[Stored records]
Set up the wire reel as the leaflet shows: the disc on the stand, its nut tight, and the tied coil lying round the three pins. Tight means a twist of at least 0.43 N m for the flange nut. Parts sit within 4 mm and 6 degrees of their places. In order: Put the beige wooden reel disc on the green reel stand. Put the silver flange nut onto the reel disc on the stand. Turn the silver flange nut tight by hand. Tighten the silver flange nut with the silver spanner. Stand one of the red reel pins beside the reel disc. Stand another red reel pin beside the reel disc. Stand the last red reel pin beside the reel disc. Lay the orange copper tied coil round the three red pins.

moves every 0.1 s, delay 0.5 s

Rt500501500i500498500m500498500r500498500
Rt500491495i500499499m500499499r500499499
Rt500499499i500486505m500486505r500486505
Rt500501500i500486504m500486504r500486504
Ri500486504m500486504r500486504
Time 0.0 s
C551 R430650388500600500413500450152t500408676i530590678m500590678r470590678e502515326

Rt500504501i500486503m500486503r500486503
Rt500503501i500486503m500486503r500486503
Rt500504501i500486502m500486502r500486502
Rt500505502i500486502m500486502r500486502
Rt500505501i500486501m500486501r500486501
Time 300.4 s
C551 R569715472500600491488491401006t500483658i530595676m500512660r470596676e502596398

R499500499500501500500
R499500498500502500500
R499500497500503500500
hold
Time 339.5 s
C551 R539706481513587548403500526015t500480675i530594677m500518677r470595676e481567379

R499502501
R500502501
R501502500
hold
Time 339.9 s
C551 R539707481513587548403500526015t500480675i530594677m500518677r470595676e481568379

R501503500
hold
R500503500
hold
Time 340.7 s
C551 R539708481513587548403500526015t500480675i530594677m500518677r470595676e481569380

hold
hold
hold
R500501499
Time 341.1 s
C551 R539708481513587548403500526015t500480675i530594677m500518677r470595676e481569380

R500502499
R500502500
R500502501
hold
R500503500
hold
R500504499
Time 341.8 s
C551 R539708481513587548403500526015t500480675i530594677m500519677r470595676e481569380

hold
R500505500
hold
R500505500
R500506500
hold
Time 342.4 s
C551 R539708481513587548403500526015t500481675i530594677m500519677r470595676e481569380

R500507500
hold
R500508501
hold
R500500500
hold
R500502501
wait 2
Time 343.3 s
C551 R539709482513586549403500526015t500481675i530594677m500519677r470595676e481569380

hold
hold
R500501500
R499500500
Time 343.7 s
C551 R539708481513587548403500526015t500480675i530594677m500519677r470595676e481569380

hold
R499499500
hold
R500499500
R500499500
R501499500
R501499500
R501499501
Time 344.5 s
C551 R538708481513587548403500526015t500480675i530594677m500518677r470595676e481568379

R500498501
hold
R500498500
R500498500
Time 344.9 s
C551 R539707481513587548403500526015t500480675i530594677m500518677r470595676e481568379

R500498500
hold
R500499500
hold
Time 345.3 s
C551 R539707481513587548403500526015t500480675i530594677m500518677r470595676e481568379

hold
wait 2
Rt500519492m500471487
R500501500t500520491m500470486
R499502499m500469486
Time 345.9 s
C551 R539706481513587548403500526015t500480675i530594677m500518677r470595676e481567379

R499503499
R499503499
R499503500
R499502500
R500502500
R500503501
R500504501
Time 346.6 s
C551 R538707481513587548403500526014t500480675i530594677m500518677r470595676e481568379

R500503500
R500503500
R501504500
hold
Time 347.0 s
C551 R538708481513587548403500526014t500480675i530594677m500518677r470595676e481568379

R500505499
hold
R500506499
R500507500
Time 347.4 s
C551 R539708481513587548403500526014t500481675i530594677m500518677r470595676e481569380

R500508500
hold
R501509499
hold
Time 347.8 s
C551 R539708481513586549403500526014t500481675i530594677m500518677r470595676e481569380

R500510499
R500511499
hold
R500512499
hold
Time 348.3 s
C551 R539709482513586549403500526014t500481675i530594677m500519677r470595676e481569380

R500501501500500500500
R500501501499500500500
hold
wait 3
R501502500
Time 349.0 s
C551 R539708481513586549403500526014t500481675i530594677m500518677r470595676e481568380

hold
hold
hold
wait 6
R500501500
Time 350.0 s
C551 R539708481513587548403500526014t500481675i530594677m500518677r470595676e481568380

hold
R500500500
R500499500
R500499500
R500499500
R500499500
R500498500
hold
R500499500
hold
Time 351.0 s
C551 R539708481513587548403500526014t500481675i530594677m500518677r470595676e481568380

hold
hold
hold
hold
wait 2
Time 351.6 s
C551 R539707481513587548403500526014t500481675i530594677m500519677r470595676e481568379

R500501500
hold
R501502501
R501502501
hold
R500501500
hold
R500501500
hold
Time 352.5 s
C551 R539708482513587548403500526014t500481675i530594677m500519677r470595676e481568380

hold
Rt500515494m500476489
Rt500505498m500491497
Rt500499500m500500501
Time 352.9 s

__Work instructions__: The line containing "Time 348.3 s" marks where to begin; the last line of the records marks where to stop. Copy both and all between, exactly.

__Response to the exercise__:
Time 348.3 s
C551 R539709482513586549403500526014t500481675i530594677m500519677r470595676e481569380

R500501501500500500500
R500501501499500500500
hold
wait 3
R501502500
Time 349.0 s
C551 R539708481513586549403500526014t500481675i530594677m500518677r470595676e481568380

hold
hold
hold
wait 6
R500501500
Time 350.0 s
C551 R539708481513587548403500526014t500481675i530594677m500518677r470595676e481568380

hold
R500500500
R500499500
R500499500
R500499500
R500499500
R500498500
hold
R500499500
hold
Time 351.0 s
C551 R539708481513587548403500526014t500481675i530594677m500518677r470595676e481568380

hold
hold
hold
hold
wait 2
Time 351.6 s
C551 R539707481513587548403500526014t500481675i530594677m500519677r470595676e481568379

R500501500
hold
R501502501
R501502501
hold
R500501500
hold
R500501500
hold
Time 352.5 s
C551 R539708482513587548403500526014t500481675i530594677m500519677r470595676e481568380

hold
Rt500515494m500476489
Rt500505498m500491497
Rt500499500m500500501
Time 352.9 s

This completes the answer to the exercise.